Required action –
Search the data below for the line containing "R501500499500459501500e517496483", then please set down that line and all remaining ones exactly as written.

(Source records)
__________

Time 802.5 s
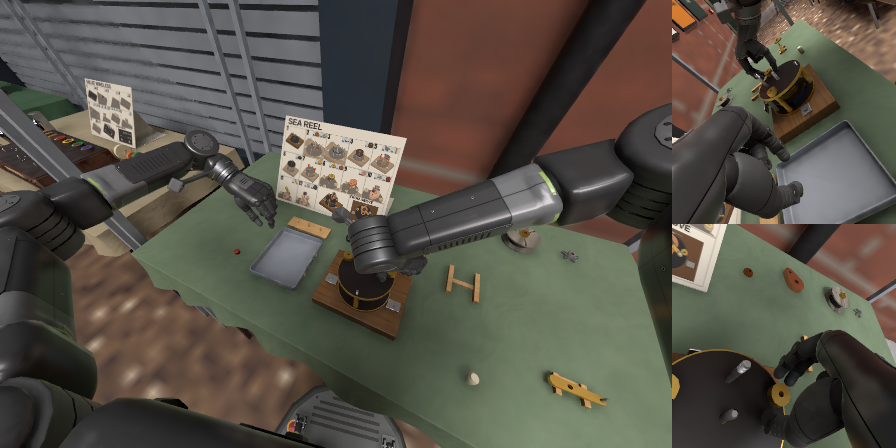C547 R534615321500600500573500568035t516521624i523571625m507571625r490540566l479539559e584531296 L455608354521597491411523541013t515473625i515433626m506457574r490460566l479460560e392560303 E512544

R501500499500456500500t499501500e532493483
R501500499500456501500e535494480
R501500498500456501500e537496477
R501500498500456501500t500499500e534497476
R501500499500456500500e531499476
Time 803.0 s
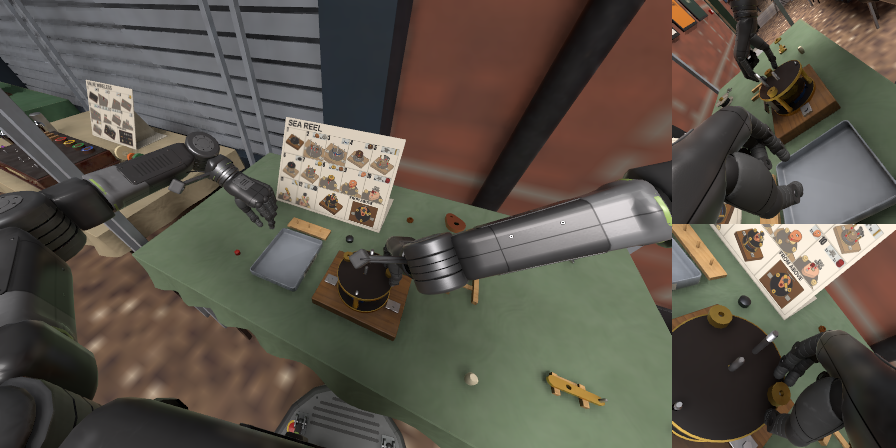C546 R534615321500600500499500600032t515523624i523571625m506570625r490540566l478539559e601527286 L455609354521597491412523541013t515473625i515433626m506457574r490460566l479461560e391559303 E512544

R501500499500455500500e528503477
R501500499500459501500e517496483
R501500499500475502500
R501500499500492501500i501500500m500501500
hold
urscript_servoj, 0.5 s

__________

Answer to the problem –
R501500499500459501500e517496483
R501500499500475502500
R501500499500492501500i501500500m500501500
hold
urscript_servoj, 0.5 s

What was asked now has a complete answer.